Discover more from The Lost i
Type-Face
EYES ON: M/M Paris’ The Alphabet (2001)
M/M Paris is an infamous graphic design agency that works across the worlds of fashion, art and music. Their project The Alphabet establishes the lesser-seen crossover between modelling and typography.
A play on the word ‘type-face’, photographs of models taken by Inez van Lamsweerde and Vinoodh Matadin were cut into pieces and reassembled into the first letter of each of the models’ names.
WHY WE’RE WATCHING:
The letterform historian Paul McNeil (who made a book about M/M Paris’ experimental typefaces) describes this project as “an extraordinary collection of letters which play with relationships between reading and looking, while also commenting ironically on the commodification of the female form.”
Playful in so many ways, The Alphabet flips our eyes back and forth between text and image, between body and letter, and between meaning and nonsense.
Iconic Footwear
EYES ON: SUCUK AND BRATWURST’s Ancient Trainers
The Berlin creative collective SUCUK UND BRATWURST created a campaign that cast the Nike sneaker as museum collectible. Pressed into stone, the sole of each Nike shoe blends seamlessly into imaginary ancient objects.
Made up of the same precious materials as the devotional objects, the campaign suggests that the sole of the Nike shoe is as valuable as any museum-grade item, and so should be collected like one.
WHY WE’RE WATCHING:
Photographed in just the same way as a museum object (grey background, no distractions), these ‘artefacts’ exude ancient value. Rendered sacred and priceless, part of what makes these images so convincing is how well they borrow from the language of museum presentation to communicate historic value.
The Nike soles are heralded as modern rituals, perfectly fused into objects of the past.
The Impressionist JPEG
EYES ON: Dan Hays’ Digital Landscape
Surprisingly, Dan Hays’ Colorado Impressions are oil paintings.
Using a series of images of the Colorado landscape that the artist found on the personal website of a local man with oddly the same name as his (another Dan Hays), Hays created these paintings from across the world in his studio in London.

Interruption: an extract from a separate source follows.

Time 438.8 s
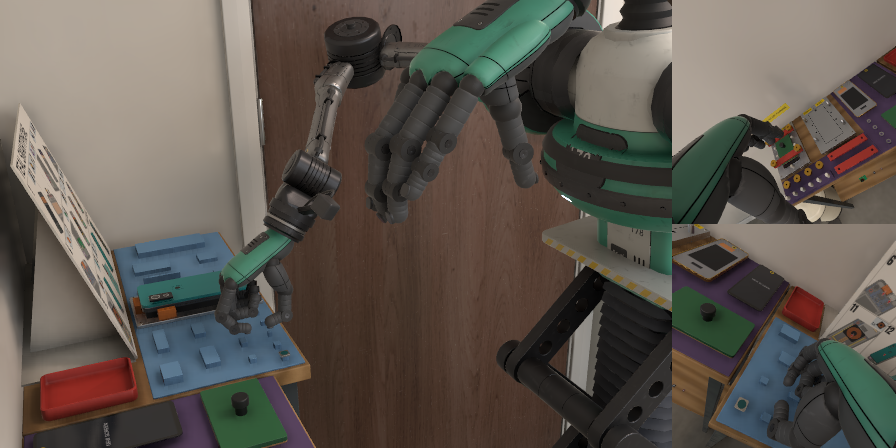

Overly pixelated and steeped in high tonal contrasts, the paintings reflect on the visual information compression that has come with the widespread adoption of the compressible image files, JPEGs.
WHY WE’RE WATCHING:
In stripping away information to imitate poor digital image quality, Hays’ paintings reference the mediated image that defines the digital age. But more than that, in rendering the landscapes in oil paint, Hays’ finds their context in the wider history of image-making:
“There is a parallel between the way computers compress images with “JPEG” and the way that the Impressionists or Cézanne strove to reduce the amount of painted information to aid in speed of production and capture, yet also to reveal the essence of a scene.” - Dan Hays
So, in reducing the visual information of the paintings to recall similar abstract landscapes of the past, a bridge across more than a century of images is built.